Betashares, founded in 2009 by Ukrainian emigrant Alex Vynokur, leads in product diversity with 83 different core and specialist vehicles. The firm's combined assets exceeded A$30bn in August 2023. Betashares competes fiercely with BlackRock’s iShares for Australian ETF assets, both vying to surpass market leader Vanguard.

The Future of Financial Advice legislation of 2013, which abolished generous commission structures for financial advisers, has significantly spurred Australia’s ETF industry growth by making lower-cost ETFs more attractive for investor recommendations.
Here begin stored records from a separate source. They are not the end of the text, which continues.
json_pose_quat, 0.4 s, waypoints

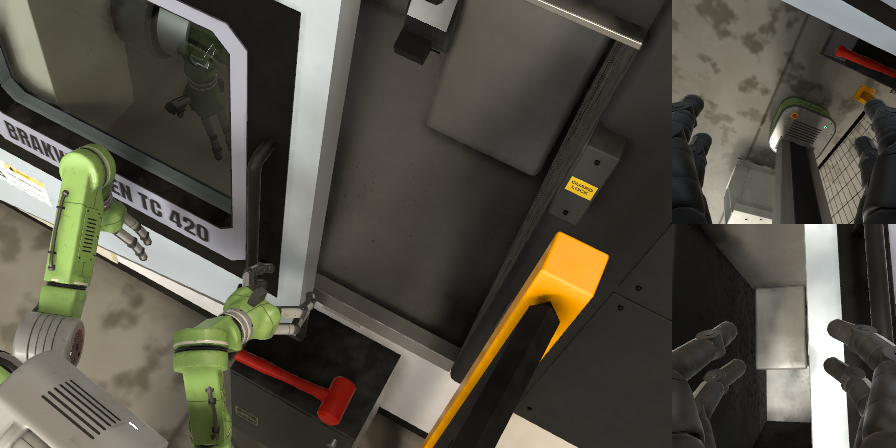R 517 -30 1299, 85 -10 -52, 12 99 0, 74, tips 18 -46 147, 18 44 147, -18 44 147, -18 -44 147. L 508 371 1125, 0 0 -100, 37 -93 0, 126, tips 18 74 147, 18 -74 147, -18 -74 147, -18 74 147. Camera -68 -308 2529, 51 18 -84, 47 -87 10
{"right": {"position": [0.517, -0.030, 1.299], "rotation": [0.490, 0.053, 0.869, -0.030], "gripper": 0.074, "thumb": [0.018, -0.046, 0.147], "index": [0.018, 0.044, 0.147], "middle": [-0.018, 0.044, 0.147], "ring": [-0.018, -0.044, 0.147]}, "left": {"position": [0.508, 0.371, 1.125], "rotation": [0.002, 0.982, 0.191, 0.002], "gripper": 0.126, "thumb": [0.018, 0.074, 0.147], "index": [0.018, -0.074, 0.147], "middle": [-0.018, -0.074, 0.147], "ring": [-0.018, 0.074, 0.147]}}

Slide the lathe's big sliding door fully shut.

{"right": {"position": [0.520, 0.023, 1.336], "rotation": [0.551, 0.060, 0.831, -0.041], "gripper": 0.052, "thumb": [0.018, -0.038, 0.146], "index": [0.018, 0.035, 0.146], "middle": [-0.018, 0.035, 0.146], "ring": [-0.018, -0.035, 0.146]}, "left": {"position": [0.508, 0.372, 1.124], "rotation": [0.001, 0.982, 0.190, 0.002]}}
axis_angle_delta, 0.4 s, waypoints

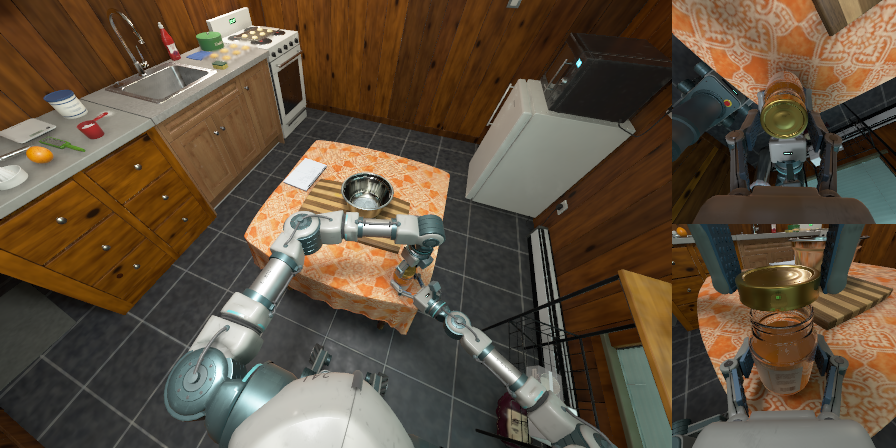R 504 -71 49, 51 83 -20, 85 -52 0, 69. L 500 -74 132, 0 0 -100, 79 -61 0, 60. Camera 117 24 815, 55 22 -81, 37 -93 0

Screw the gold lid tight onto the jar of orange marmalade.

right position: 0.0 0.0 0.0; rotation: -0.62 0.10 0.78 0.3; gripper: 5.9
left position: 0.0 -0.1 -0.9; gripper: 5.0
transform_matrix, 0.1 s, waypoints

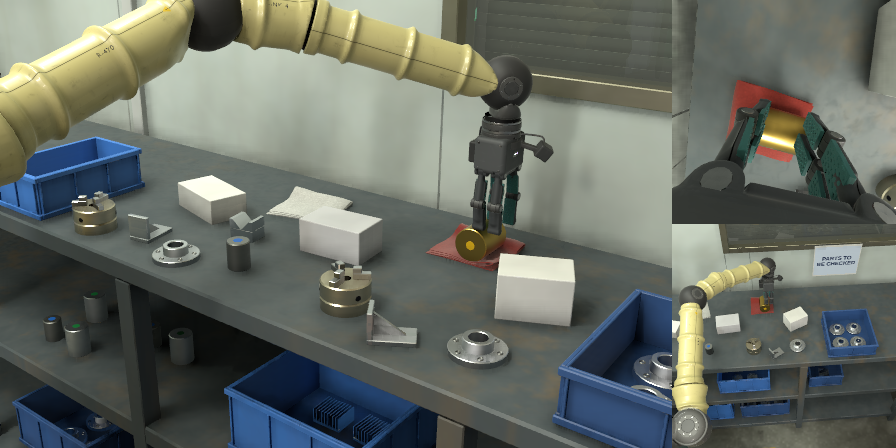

In the competitive landscape dominated by global giants, Betashares has leveraged its homegrown brand status in the retail investor-driven market. Vynokur credits Betashares' private, employee-owned structure and local roots for its ability to make swift business decisions from its Sydney boardroom.

This agility was demonstrated when BlackRock (NYSE:BLK) reduced its management fee for the A$4.4bn BlackRock iShares Core S&P/ASX 200 ETF from 0.09% to 0.05%. Within 36 hours, Betashares undercut BlackRock's fee, reducing its own Australia 200 ETF fee to just 0.04%.

Vynokur noted the underperformance of most actively managed funds as part of the competitive landscape that extends beyond these firms. As part of its expansion plans, Betashares is diversifying beyond Australia by preparing to launch ETFs in New Zealand and making a strategic entry into the A$3.5tn superannuation pensions market.